Thursday, November 26, 2009

Our Seven Wonders: Truly Thankful, Truly Blessed

Fallon Paige

Harrison Scott

Alyssa Jean

Ty Gabriel

Bailey Orrin

Gabrielle Marrae

Griffin Alan Kent

Sunday, November 22, 2009

Meet Mr. B

Today, Bailey came to our house to live full-time, capping three months of transitioning that included several drives to Winthrop where he lived with his foster family.

The state requires a transition period, during which we were able to gradually introduce ourselves to him, and him to us. He latched on immediately, began calling us Mumma and Dadda from the start, and has always called our home his own. He came to our house a few times, for overnights. And a couple of weekends.

Because of the ease with which everything has gone, we were able to speed up the transition.

He will have to live with us for six months before we can legally adopt him. A state requirement. But as far as we're concerned, he's ours now.

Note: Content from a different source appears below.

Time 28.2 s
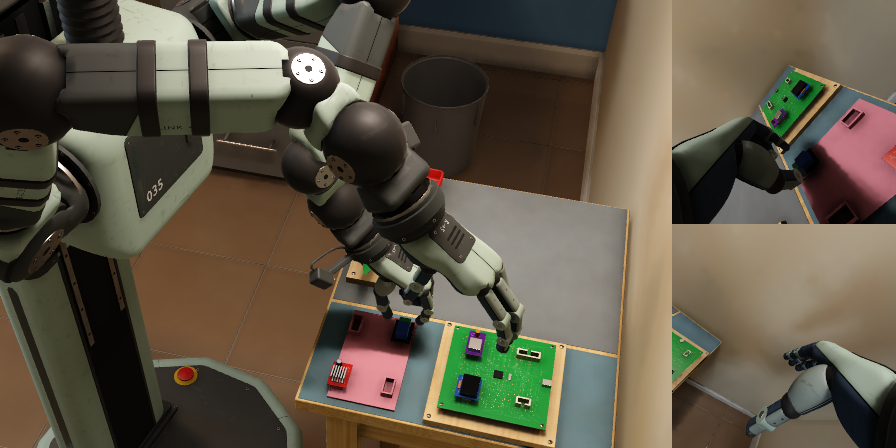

Corrine served a brunch for everyone - Bailey's foster family and their adopted son, who is Bailey's biological brother. Corrine's parents came, as did her brother and his family. All of our kids - except Ty - were here as well.

The coming days, following Thanksgiving break, will be a process of getting him into a school. We have a meeting with the local school district about the details on Tuesday. His is a peculiar case that needs the assistance of special education in order to meet certain developmental needs. We are treading in unfamiliar waters here. As his new advocates, there are more questions than answers. What does he really need? What should he be getting? How do we ensure that he's not treated just as a source of income for the local school district?

It's an ongoing education for us. But what isn't in life? We're ready to tackle it, that's fir sure.





Thursday, November 5, 2009

The Courage to Write

Corrine had a great idea yesterday. Why not turn our experiences in adoption into a short memoir? From a man's perspective - a father's point of view? Start from about a year ago when we took four weekends of classes together, and finish when B is legally ours, which would be sometime next June (if the current schedule holds.)

I loved the idea. It makes perfect sense, in fact. I'm a writer, a father, a man, and I think I could easily fill a couple hundred pages on the subject. I think people would read it, too.

Now, before you spew coffee through your noses this morning, please understand the motivation is NOT to profit off the adoption of our son. If you're a writer reading this, you're smiling. Because you know only about a half a percent of writers actually make money from their writing.

This is not a get-rich-quick scheme, Alice.

Corrine's argument (I was skeptical at first) went something like this: "Do you know how rich we could get off this!?!?"

She's a hustler, that girl of mine. Always checking the angles.

Actually, what she said was that a story about the adoption of a child, from a man's point of view, would be a welcomed change. People associate adoption with women, I guess. Or with sentimentality. Or with things like feelings and emotions. You know, stuff guys don't really have?

And God knows men are not sentimental creatures. Well, unless we're watching Brian's Song or Field of Dreams or The Natural.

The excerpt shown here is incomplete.